Ездить по вечерам он любил еще и из-за света, из-за того, как свет, будто живое существо, набивался в поезд, пока вагоны грохотали по мосту, как он смывал усталость с лиц сидевших рядом с ним пассажиров, показывая их такими, какими они были, когда только приехали сюда, когда они были молоды и думали, что Америка им по силам. Он глядел, как добрый этот свет сиропом течет в вагон, разглаживает хмурые лбы, переплавляет седину в золото, как приглушает до дорогого глянца лоснящуюся дешевую ткань. Но потом солнце уплывало, вагон равнодушно катился дальше, и мир снова обретал привычные унылые формы и цвета, а люди — привычный унылый вид, и перемена эта была до того резкой и внезапной, будто совершалась по взмаху волшебной палочки.

Джей-Би любил притворяться, будто он — такой же, как они, хоть и знал, что это не так. Случалось, в вагон заходили гаитяне, и тогда он — вслушиваясь по-волчьи, выцепляя из общего гула тягучие, певучие звуки креольского — принимался глядеть на них, на двух мужчин, круглолицых, как его отец, или на двух женщин с носами-пуговками, как у его матери. Он вечно ждал какого-нибудь уместного повода заговорить с ними — вдруг они примутся обсуждать, как проехать куда-нибудь, а он тогда вклинится и им поможет, — но повода никогда не находилось. Иногда они, не прерывая разговора, поглядывали в сторону сидений, и тогда он весь подбирался, готовясь улыбнуться, но они, похоже, не признавали в нем своего.

Да и не был он своим. Даже он понимал, что у него больше общего с Желтым Генри Янгом, с Малкольмом, с Виллемом или даже с Джудом, чем с ними. Вы только поглядите на него: вышел на Корт-сквер и пошел к себе в студию, которую с другими художниками снимает в трех кварталах от метро, в здании бывшей бутылочной фабрики. Разве настоящие гаитяне снимают студии? Разве настоящему гаитянину придет в голову, что из собственной большой квартиры, где он чисто теоретически мог бы отгородить себе уголок для рисования-малевания, можно уйти и полчаса провести в подземке (а ведь за тридцать минут можно столько всего переделать!) только ради того, чтобы оказаться в залитой солнцем грязной комнате? Ну конечно нет. Чтобы додуматься до такой роскоши, нужно мыслить как американец.

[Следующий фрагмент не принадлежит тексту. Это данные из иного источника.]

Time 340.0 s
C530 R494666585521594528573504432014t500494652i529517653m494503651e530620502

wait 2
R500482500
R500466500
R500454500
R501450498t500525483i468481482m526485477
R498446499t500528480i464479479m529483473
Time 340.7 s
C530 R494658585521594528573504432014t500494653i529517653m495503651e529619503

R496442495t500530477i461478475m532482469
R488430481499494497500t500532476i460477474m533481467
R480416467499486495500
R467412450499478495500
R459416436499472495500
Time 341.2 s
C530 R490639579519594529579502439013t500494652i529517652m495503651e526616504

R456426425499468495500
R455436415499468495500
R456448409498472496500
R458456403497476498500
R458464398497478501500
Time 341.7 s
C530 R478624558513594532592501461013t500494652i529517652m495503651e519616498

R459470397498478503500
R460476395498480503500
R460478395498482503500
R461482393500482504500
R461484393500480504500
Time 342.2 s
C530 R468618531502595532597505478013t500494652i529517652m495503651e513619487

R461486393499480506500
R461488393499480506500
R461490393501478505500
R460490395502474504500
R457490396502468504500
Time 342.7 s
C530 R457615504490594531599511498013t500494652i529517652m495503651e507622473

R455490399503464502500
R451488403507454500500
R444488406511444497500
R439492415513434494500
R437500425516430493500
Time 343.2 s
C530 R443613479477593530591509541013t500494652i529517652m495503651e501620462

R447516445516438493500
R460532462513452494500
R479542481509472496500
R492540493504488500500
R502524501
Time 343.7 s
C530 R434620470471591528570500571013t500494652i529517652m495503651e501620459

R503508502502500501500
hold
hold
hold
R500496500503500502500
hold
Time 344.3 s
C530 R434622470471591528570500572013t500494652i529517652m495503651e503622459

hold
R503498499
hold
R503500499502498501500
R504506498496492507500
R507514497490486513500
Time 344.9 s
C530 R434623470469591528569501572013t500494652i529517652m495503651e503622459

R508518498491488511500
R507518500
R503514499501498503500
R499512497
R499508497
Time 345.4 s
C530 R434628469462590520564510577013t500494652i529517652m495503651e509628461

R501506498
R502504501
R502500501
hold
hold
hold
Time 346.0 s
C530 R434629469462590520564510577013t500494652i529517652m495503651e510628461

У студии на третьем этаже, куда вела металлическая лестница, гудевшая под ногами будто колокол, были белые стены и белый пол, впрочем, такой исчирканный, что казалось, будто по нему разбросаны лохматые коврики. По стенам шли пунктиром старомодные высокие створчатые окна, и уж их-то они мыли, все по очереди — на каждого приходилось по стене, — слишком хорош был свет, чтобы прятать его под слоем грязи, только ради света они эту студию и снимали. Здесь была ванная (в ужасном состоянии) и кухня (чуть-чуть поприличнее), а в самом центре студии стоял огромный стол — положенная на тройные козлы плита дешевого мрамора. Стол был общим, им пользовались все, кому нужно было дополнительное пространство для проекта, и теперь мрамор был покрыт лиловыми и золотыми разводами, закапан драгоценным красным кадмием. Сегодня на нем лежали разноцветные ленты из выкрашенной вручную органзы. С обеих сторон они были прижаты книжками — концы лент подрагивали в такт крутившемуся под потолком вентилятору. В центре стола домиком стояла записка: «НЕ ДВИГАЙТЕ. СОХНЕТ. ЗАВТРА ВЕЧ. УЖЕ УБЕРУ. СПС ЗА ПОНИМАНИЕ. Г. Я.»